Humana Festival 2018: Many #Metoo moments in 'Do You Feel Anger?'
By
In Mara Nelson-Greenberg's wildly energetic (if ultimately exhausting) comedy "Do You Feel Anger?," the world premiere of which is on stage at the Actors Theatre of Louisville's 2018 Humana Festival through April 8th, empathy coach Sofia (Tiffany Villarin) has been hired to conduct compassionate listening classes at a debt collection agency plagued by lawsuits. Unfortunately, it soon becomes clear that Hercules had an easier job in the Augean Stables.
The company's two male employees--the constantly enraged Howie (Amir Wachterman) and the terminally egocentric Jordan (Bjorn DuPaty)--aren't just lacking in empathy, they literally don't know the meaning of the word (Jordan thinks it might be a kind of bird). But then, they also don't know the meanings of a lot of other words for emotions that don't involve eating, sex, or anger. They snigger, make crude jokes, and generally carry on as if they were still in first grade.
The company's only female employee Eva (Megan Hill) is so traumatized by being mugged in the break room on a regular basis that she's afraid to display any emotion at all, a situation that boss Jon (Dennis William Grimes) resolutely ignores. Worse yet, Sofia finds that her own self-image is eroding as she tries to break through the wall of smug entitlement thrown up by Jordan, Howie, and Jon. It gets to the point where she can't even return calls from her mom (Lisa Tejero) until it's almost too late to do so.
"Do You Feel Anger?" is populated, in short, by the kind of broadly drawn caricatures often encountered in improv comedy, a form in which the playwright has considerable experience. That works well for short comic sketches in which a joke has to be set up quickly, but becomes tiring in a ninety-minute one-act like this one. Repeating the same gag over and over again doesn't generally improve it. As it stands, "Do You Feel Anger?" either needs to be a lot shorter or a lot more nuanced.
That said, the script's satiric jabs at toxic masculinity and the emotional impoverishment that goes with it are well placed. As a friend pointed out afterwards, it delivers a very visceral demonstration of the mix of male arrogance and condescension that provoked the #Metoo movement.
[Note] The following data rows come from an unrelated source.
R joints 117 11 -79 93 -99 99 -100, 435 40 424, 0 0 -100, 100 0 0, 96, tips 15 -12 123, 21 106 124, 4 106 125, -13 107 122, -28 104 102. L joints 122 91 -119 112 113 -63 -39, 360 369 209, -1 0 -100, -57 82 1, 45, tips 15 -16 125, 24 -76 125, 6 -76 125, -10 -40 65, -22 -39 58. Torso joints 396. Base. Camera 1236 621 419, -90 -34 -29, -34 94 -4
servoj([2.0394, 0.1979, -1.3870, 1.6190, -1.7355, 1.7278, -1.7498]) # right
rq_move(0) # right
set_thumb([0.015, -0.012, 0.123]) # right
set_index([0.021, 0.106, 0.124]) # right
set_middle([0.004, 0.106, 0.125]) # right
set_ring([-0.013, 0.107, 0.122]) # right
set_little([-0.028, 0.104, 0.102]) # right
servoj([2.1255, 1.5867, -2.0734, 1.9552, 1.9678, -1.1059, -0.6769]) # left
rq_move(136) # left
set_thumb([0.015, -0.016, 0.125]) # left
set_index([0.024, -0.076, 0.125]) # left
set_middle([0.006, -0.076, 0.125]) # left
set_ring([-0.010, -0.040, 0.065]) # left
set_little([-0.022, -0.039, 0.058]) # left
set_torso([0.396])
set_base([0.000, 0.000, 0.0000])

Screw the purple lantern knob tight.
It also demonstrates the limits of empathy. It's hard to listen to someone when that person is mainly interested in shouting you down.
The play is certainly well performed, in any case. Mr. DuPaty and Mr. Wachterman make Jordan and Howie just as comically repellent as they need to be. Mr. Grimes makes Jon pristinely vacuous and Ms. Hill gives Eva just enough depth to make her character development credible. Ms. Villarin does the same for Sofia, making her unraveling towards the end of the play that much more shocking.
Ms. Tejero does nice work as both Sofia's mom and the mysteriously missing Janie, and Jon Huffman has a fine cameo appearance as the Old Man, although the character himself seems rather irrelevant.
Director Margot Bordelon keeps the pace and the decibel level high, which while appropriate for the script, eventually becomes tiring. The bottom line (to lapse into corporate speak for a moment) is that "Do You Feel Anger?" is a thought-provoking and relevant piece, but in its current form it feels like a sketch that goes on far too long.
The 2018 Humana Festival of New American Plays runs through April 8th at the Actors Theatre of Louisville.